…В начале года нас всех заставляли ночью дежурить в директорском кабинете. Для чего — до сих пор не докопаюсь. Может, звонок какой мог быть из правительства или пожар. Короче, из нашей группы попали я и один чудак лет двадцати с гаком. Здоровенный лоб, на военном заводе вкалывал. Мог бы отвертеться от дежурства, но к нам на пару из другой группы назначили девок. Сейчас, когда половина народу дала деру, четыре группы слили в две. А тогда, в январе, Светка Полякова и вторая девчонка, Людка (она тоже смылась!), учились не с нами, а в параллельной. Людка была ничего, худенькая такая, хоть и 20-го года рождения. Лицо девчачье-девчачье, никак ей ее лет не дашь. А Светка — корова. Тридцать отвалить можно.Этот лоб долго не думал.— Мне, — сказал, — та, черненькая. Ты уже баб пробовал?

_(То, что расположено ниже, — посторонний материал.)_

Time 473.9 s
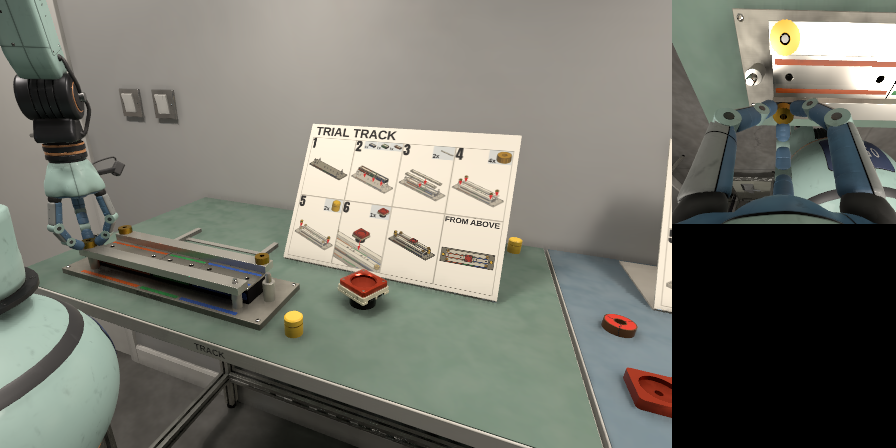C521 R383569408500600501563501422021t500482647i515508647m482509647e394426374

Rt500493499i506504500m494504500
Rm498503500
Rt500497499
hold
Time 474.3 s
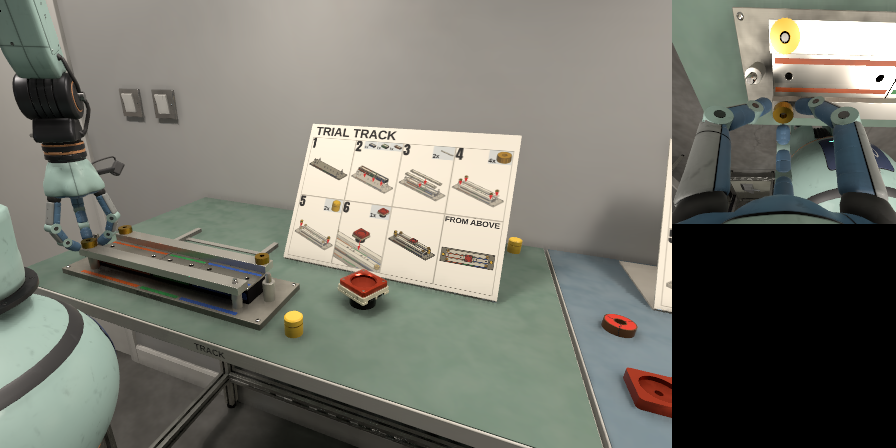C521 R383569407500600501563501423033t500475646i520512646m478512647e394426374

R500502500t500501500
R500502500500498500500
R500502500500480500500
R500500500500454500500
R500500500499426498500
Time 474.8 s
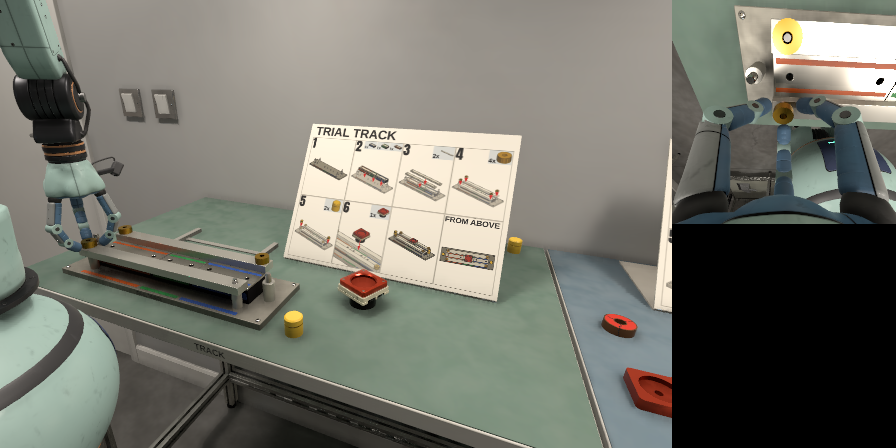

Я чего-то хмыкнул. Роста я порядочного, а у отцовского зимнего пальто плечи — во! Этот фитиль и поверил.— Хорошо, — говорит. — А то для первого раза неплохо бы четверку раздавить.
— Так сойдет, — сказал я.
Мне тогда море по колено было: еще не влюбился в Марго. Этот чудак стал клеить Людку. Только не больно у него выходило. Может, она меня стеснялась, а может, он ей не показался. Даже жалко его, дылду, стало. Она его руку все время со своего плеча скидывала. Он только прилепит своего здоровенного «петуха» к ее воротнику, а она возьмет и отдерет. Возьмет и отдерет. Он уже нервничать стал:— Скучно с вами, девчата. Может, потанцуем. Ты, малый, посвисти нам танго.
— Сам свисти, — сказал я.
Тут Светка вышла в секретарскую, вроде звонить по телефону. Наверно, надоело ей глядеть на них или злилась, что это хамло пристает не к ней, а к Людке. Я вышел следом. Из мужской солидарности. Уж слишком он губами мне на дверь показывал.В секретарской Светка стояла у стола, но не звонила, а только раскручивала телефонный провод. Жалко было ее, такую некрасивую. Я подошел к ней и так, ни от чего погладил по голове. Она повернулась, удивилась, пальто у нее было расстегнуто, и я — уж сам не знаю как — просунул под него руки, прилип к ней, прижался, а она шепчет:— Глупый… глупый… — И сама гладит меня по загривку и вместе со мной к дивану тащится, словно мы с ней дремлем в танго или мешок перетаскиваем. Я уже ничего не помню, только слышу, как эти там, в кабинете, переругиваются.
Она:— Отстань. Скучно.
Он:— Да хватит тебе. Мы же не в детском садике.
А я Светке в грудь башкой толкаюсь. Она у нее мягкая-мягкая, даже странно. А руками трогаю чулки. Ноги у нее толстые, рыхлые и чулки повыше, у самых застежек, какие-то влажные. Мне даже неприятно стало. И она это поняла и меня оттолкнула. Так мы сидели на двух концах дивана, пока я не догадался хотя бы поцеловать ее. А она — ни в какую.— Уйди, — говорит. — Я думала — ты взрослый. А тебе в дочки-матери играть.